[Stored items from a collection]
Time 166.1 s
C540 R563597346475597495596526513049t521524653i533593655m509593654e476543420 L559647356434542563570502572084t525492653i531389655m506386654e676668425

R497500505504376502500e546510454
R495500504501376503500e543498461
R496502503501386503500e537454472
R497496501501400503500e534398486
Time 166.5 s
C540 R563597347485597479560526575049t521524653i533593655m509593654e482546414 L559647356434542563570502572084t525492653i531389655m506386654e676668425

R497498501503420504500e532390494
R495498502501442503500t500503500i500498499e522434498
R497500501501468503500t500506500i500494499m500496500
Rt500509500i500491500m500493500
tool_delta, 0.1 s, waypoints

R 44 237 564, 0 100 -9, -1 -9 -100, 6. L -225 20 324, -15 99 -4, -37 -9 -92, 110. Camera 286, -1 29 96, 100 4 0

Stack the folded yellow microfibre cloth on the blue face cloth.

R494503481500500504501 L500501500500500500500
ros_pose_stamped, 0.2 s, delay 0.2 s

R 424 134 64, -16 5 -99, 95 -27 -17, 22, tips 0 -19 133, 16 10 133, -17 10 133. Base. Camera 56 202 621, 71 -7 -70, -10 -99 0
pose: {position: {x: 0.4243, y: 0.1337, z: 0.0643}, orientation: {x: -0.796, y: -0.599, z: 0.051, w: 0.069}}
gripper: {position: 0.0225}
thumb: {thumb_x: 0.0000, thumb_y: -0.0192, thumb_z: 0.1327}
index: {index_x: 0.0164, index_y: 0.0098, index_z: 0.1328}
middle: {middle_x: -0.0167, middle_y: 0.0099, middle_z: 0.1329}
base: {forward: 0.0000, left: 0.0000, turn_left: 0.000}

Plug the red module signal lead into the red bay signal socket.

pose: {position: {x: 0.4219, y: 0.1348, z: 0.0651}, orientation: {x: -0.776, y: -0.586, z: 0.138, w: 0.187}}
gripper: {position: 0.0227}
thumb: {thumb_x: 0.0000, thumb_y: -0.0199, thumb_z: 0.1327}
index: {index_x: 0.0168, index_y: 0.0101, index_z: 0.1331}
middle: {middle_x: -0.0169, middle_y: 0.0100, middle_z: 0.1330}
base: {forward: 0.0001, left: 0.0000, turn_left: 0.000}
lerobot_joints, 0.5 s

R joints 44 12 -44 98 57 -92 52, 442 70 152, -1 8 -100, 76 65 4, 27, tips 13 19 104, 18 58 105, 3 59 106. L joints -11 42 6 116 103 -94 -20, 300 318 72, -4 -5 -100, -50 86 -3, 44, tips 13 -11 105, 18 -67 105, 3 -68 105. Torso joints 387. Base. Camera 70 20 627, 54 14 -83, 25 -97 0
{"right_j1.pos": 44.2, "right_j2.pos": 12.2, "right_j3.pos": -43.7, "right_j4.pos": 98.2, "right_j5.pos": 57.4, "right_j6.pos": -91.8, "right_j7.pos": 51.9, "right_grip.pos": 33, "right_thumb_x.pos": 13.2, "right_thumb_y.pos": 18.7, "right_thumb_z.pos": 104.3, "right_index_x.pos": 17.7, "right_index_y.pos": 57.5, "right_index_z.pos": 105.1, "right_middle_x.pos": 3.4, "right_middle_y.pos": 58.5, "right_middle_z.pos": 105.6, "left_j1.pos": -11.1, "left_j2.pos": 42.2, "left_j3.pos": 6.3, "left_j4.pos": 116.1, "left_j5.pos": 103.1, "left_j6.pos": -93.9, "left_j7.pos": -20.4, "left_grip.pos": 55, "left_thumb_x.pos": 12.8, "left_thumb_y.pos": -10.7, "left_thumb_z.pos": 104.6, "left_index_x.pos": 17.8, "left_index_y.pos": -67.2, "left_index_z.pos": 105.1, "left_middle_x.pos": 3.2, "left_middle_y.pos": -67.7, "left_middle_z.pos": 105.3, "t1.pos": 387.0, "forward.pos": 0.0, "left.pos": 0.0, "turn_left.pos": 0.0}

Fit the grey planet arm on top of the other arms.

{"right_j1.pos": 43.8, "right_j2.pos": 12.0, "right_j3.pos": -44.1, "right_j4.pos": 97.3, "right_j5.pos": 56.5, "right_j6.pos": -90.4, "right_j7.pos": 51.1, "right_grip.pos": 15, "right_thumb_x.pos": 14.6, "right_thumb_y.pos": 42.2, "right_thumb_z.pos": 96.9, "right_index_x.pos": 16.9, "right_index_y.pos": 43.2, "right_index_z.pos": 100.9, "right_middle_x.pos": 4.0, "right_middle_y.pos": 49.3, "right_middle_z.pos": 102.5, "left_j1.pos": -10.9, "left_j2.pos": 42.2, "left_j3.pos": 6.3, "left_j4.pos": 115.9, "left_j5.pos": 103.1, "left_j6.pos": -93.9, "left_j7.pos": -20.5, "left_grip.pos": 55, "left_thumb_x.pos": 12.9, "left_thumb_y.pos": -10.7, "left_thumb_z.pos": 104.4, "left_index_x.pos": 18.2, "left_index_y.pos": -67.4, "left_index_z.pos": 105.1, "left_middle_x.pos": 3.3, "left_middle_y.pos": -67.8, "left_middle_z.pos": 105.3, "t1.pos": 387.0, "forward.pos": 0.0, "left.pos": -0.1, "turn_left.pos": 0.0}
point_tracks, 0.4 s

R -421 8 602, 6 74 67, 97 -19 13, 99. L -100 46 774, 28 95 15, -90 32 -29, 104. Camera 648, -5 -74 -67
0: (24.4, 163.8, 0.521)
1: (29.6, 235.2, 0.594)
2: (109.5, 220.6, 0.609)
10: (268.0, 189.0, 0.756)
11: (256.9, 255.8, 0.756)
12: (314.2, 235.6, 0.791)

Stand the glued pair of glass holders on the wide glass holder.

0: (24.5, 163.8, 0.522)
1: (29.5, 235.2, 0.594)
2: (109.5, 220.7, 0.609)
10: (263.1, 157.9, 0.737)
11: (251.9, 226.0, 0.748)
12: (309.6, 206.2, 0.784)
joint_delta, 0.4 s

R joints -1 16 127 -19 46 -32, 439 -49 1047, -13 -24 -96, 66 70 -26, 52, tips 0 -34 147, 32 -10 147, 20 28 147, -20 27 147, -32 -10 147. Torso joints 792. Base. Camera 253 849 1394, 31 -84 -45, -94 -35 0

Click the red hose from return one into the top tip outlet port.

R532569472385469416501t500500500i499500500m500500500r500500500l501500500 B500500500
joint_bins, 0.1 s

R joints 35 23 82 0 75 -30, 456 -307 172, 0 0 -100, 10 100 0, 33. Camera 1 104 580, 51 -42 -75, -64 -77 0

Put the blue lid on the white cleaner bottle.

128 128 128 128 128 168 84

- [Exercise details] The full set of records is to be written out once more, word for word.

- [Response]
Time 166.1 s
C540 R563597346475597495596526513049t521524653i533593655m509593654e476543420 L559647356434542563570502572084t525492653i531389655m506386654e676668425

R497500505504376502500e546510454
R495500504501376503500e543498461
R496502503501386503500e537454472
R497496501501400503500e534398486
Time 166.5 s
C540 R563597347485597479560526575049t521524653i533593655m509593654e482546414 L559647356434542563570502572084t525492653i531389655m506386654e676668425

R497498501503420504500e532390494
R495498502501442503500t500503500i500498499e522434498
R497500501501468503500t500506500i500494499m500496500
Rt500509500i500491500m500493500
tool_delta, 0.1 s, waypoints

R 44 237 564, 0 100 -9, -1 -9 -100, 6. L -225 20 324, -15 99 -4, -37 -9 -92, 110. Camera 286, -1 29 96, 100 4 0

Stack the folded yellow microfibre cloth on the blue face cloth.

R494503481500500504501 L500501500500500500500
ros_pose_stamped, 0.2 s, delay 0.2 s

R 424 134 64, -16 5 -99, 95 -27 -17, 22, tips 0 -19 133, 16 10 133, -17 10 133. Base. Camera 56 202 621, 71 -7 -70, -10 -99 0
pose: {position: {x: 0.4243, y: 0.1337, z: 0.0643}, orientation: {x: -0.796, y: -0.599, z: 0.051, w: 0.069}}
gripper: {position: 0.0225}
thumb: {thumb_x: 0.0000, thumb_y: -0.0192, thumb_z: 0.1327}
index: {index_x: 0.0164, index_y: 0.0098, index_z: 0.1328}
middle: {middle_x: -0.0167, middle_y: 0.0099, middle_z: 0.1329}
base: {forward: 0.0000, left: 0.0000, turn_left: 0.000}

Plug the red module signal lead into the red bay signal socket.

pose: {position: {x: 0.4219, y: 0.1348, z: 0.0651}, orientation: {x: -0.776, y: -0.586, z: 0.138, w: 0.187}}
gripper: {position: 0.0227}
thumb: {thumb_x: 0.0000, thumb_y: -0.0199, thumb_z: 0.1327}
index: {index_x: 0.0168, index_y: 0.0101, index_z: 0.1331}
middle: {middle_x: -0.0169, middle_y: 0.0100, middle_z: 0.1330}
base: {forward: 0.0001, left: 0.0000, turn_left: 0.000}
lerobot_joints, 0.5 s

R joints 44 12 -44 98 57 -92 52, 442 70 152, -1 8 -100, 76 65 4, 27, tips 13 19 104, 18 58 105, 3 59 106. L joints -11 42 6 116 103 -94 -20, 300 318 72, -4 -5 -100, -50 86 -3, 44, tips 13 -11 105, 18 -67 105, 3 -68 105. Torso joints 387. Base. Camera 70 20 627, 54 14 -83, 25 -97 0
{"right_j1.pos": 44.2, "right_j2.pos": 12.2, "right_j3.pos": -43.7, "right_j4.pos": 98.2, "right_j5.pos": 57.4, "right_j6.pos": -91.8, "right_j7.pos": 51.9, "right_grip.pos": 33, "right_thumb_x.pos": 13.2, "right_thumb_y.pos": 18.7, "right_thumb_z.pos": 104.3, "right_index_x.pos": 17.7, "right_index_y.pos": 57.5, "right_index_z.pos": 105.1, "right_middle_x.pos": 3.4, "right_middle_y.pos": 58.5, "right_middle_z.pos": 105.6, "left_j1.pos": -11.1, "left_j2.pos": 42.2, "left_j3.pos": 6.3, "left_j4.pos": 116.1, "left_j5.pos": 103.1, "left_j6.pos": -93.9, "left_j7.pos": -20.4, "left_grip.pos": 55, "left_thumb_x.pos": 12.8, "left_thumb_y.pos": -10.7, "left_thumb_z.pos": 104.6, "left_index_x.pos": 17.8, "left_index_y.pos": -67.2, "left_index_z.pos": 105.1, "left_middle_x.pos": 3.2, "left_middle_y.pos": -67.7, "left_middle_z.pos": 105.3, "t1.pos": 387.0, "forward.pos": 0.0, "left.pos": 0.0, "turn_left.pos": 0.0}

Fit the grey planet arm on top of the other arms.

{"right_j1.pos": 43.8, "right_j2.pos": 12.0, "right_j3.pos": -44.1, "right_j4.pos": 97.3, "right_j5.pos": 56.5, "right_j6.pos": -90.4, "right_j7.pos": 51.1, "right_grip.pos": 15, "right_thumb_x.pos": 14.6, "right_thumb_y.pos": 42.2, "right_thumb_z.pos": 96.9, "right_index_x.pos": 16.9, "right_index_y.pos": 43.2, "right_index_z.pos": 100.9, "right_middle_x.pos": 4.0, "right_middle_y.pos": 49.3, "right_middle_z.pos": 102.5, "left_j1.pos": -10.9, "left_j2.pos": 42.2, "left_j3.pos": 6.3, "left_j4.pos": 115.9, "left_j5.pos": 103.1, "left_j6.pos": -93.9, "left_j7.pos": -20.5, "left_grip.pos": 55, "left_thumb_x.pos": 12.9, "left_thumb_y.pos": -10.7, "left_thumb_z.pos": 104.4, "left_index_x.pos": 18.2, "left_index_y.pos": -67.4, "left_index_z.pos": 105.1, "left_middle_x.pos": 3.3, "left_middle_y.pos": -67.8, "left_middle_z.pos": 105.3, "t1.pos": 387.0, "forward.pos": 0.0, "left.pos": -0.1, "turn_left.pos": 0.0}
point_tracks, 0.4 s

R -421 8 602, 6 74 67, 97 -19 13, 99. L -100 46 774, 28 95 15, -90 32 -29, 104. Camera 648, -5 -74 -67
0: (24.4, 163.8, 0.521)
1: (29.6, 235.2, 0.594)
2: (109.5, 220.6, 0.609)
10: (268.0, 189.0, 0.756)
11: (256.9, 255.8, 0.756)
12: (314.2, 235.6, 0.791)

Stand the glued pair of glass holders on the wide glass holder.

0: (24.5, 163.8, 0.522)
1: (29.5, 235.2, 0.594)
2: (109.5, 220.7, 0.609)
10: (263.1, 157.9, 0.737)
11: (251.9, 226.0, 0.748)
12: (309.6, 206.2, 0.784)
joint_delta, 0.4 s

R joints -1 16 127 -19 46 -32, 439 -49 1047, -13 -24 -96, 66 70 -26, 52, tips 0 -34 147, 32 -10 147, 20 28 147, -20 27 147, -32 -10 147. Torso joints 792. Base. Camera 253 849 1394, 31 -84 -45, -94 -35 0

Click the red hose from return one into the top tip outlet port.

R532569472385469416501t500500500i499500500m500500500r500500500l501500500 B500500500
joint_bins, 0.1 s

R joints 35 23 82 0 75 -30, 456 -307 172, 0 0 -100, 10 100 0, 33. Camera 1 104 580, 51 -42 -75, -64 -77 0

Put the blue lid on the white cleaner bottle.

128 128 128 128 128 168 84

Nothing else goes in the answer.